Photo RDF, Metadata and Pictures

Project acronym: QUESTION-HOW
Project Full Title:Quality Engineering Solutions via Tools, Information and Outreach for the New Highly-enriched Offerings from W3C: Evolving the Web in Europe
Project/Contract No. IST-2000-28767
Workpackage 1, Deliverable D1.3

Project Manager: Daniel Dardailler <danield@w3.org>
Author of this document: Yves Lafon <ylafon@w3.org>

Table of Content:

Introduction

The tools developed in this project are aiming at demonstrating an easy way of creating metadata, as well as ways of associating metadata to the content to avoid losing one part for lack of synchronism between the content and the metadata.

Concept

The main concept is to generate a description of the picture using RDF. RDF is model for representing named properties and property values. It is then very easy to describe basic properties of the picture: Picture -author-> Yves, Picture -location-> Sophia-Antipolis.

Most properties applicable to describe pictures are already defined by the Dublin Core Metadata Initiative. Some other properties can be added, like more technical details on the picture itself, what tool was used to generate it, the value of some color correction filters, and such. The metadata has to be extensible (hence the use of RDF) to allow users to define their own property sets and add them to the pictures.

Interface

Adding metadata has to be as simple as possible. The best way is to have a pre-set list of attributes and change only the ones needed, especially when you have to enter metadata of a huge batch of files. The interface is the following (this picture is for version 2, the current version is 3):

On the right side, the picture, and on the left side a list of properties (Title, Creator...) and pull-down menus of values containing the current values and the previously entered ones. The tick on the left of the value is a "sticky" tag, it means that the value will not change for the next picture.

Many RDF Schemas can be loaded, they will generate more entries in the tab panel, after the default DC (Dublin Core), Technical and FOAF Schemas.

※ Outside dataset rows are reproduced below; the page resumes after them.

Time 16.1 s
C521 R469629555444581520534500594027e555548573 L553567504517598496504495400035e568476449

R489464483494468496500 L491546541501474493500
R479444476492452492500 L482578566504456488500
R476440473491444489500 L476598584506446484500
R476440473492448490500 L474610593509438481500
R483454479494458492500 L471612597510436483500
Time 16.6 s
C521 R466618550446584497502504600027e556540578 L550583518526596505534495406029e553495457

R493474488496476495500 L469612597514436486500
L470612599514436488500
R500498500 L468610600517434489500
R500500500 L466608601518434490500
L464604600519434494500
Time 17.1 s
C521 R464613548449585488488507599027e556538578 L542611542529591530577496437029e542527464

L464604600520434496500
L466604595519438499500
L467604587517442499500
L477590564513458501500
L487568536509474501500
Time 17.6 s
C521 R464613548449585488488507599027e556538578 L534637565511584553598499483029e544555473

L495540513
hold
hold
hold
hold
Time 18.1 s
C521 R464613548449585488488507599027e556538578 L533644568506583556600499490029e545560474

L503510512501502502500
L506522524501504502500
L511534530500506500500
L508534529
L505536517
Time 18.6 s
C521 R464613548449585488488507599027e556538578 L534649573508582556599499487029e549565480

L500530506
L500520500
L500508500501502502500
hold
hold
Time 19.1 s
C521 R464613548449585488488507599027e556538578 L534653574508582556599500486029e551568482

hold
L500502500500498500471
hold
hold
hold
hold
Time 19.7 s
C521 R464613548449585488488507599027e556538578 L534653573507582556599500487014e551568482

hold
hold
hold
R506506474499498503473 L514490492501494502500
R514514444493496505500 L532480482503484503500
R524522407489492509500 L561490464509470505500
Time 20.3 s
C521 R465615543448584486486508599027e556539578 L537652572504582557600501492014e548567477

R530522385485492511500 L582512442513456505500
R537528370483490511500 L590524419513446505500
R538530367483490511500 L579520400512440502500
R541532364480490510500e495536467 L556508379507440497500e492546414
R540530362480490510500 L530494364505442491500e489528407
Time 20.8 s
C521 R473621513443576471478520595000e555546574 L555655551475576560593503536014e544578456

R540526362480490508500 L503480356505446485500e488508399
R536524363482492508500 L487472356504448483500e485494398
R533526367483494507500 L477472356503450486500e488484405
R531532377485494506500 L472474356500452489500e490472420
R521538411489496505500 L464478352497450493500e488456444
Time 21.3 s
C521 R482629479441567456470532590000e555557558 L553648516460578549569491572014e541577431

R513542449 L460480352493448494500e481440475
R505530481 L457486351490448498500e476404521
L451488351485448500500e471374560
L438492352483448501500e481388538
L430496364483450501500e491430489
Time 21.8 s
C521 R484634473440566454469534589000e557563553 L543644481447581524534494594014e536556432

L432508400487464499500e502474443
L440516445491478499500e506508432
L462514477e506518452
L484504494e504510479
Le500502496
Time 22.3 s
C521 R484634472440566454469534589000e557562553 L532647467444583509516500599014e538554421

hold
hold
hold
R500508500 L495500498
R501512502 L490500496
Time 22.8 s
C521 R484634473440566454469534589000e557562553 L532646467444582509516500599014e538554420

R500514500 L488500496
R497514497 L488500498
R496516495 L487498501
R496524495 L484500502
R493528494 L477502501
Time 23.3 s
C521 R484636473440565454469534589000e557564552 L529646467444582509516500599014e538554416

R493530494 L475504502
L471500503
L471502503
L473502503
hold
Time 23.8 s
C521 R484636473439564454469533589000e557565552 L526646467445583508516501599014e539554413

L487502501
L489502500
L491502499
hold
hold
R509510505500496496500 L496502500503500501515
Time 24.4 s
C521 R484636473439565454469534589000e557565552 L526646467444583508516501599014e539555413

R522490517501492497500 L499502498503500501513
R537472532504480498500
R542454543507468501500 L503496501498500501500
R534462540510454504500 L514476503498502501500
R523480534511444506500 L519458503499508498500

The rdfpic program can automatically build a user interface for two kinds of RDF Schemas: those that associate properties with the whole of the image, such as the Dublin Core (in the illustration above) and the Technical Schema; and those that associate properties with a region of the image, such as the FOAF Schema, which allows people in the image to be described. For the latter kind of Schema, rdfpic provides an outline drawing tool, that allows the user to trace the outline of an object in the picture with the mouse.

The user interface can be switched to other languages, provided the loaded RDF Schemas support those languages. The three default Schemas that are delivered with the program contain English, French and Dutch descriptions.

Metadata storage

As explained previously one of the key point of this project is to associate the content and its description; it is done by sticking the generated RDF description in a header of the JPEG file. That way, if the file is moved, its description will never be lost. Version 2 of the rdfpic program used the Comment field of the JPEG file, version 3 also recognizes APP fields, which is where Adobe's tools (and others based on Adobe's "XMP" specification) store the RDF metadata.

Several third-party tools can be used to extract such comment fields from a JPEG file, making it easy to crawl lists of files and extract all the descriptions from them. Such tools have been used, for example, to create "thumbnail" pages for a collection of photos.

Also, image files with embedded metadata allow Web servers to select what needs to be send to a client, using the "Accept:" header of HTTP. Clients accepting images will get the whole file and view the picture; text-only clients may want to retreive only the description of the picture and not the whole file. In Jigsaw, you can do this, by setting the MIME type of the comment field. The server will automatically extract the metadata on demand if the client ask for this MIME type.

Download

The rdfpic program is written in Java. It is available, both as source code and as a ready-to-run binary, at http://jigsaw.w3.org/rdfpic

Note that the two programs are independent: Jigsaw is a standard, general purpose HTTP server; rdfpic reads and writes standard JPEG files, that can be served by any Web server. However, the HTTP negation mentioned in the previous section is so far only available with Jigsaw.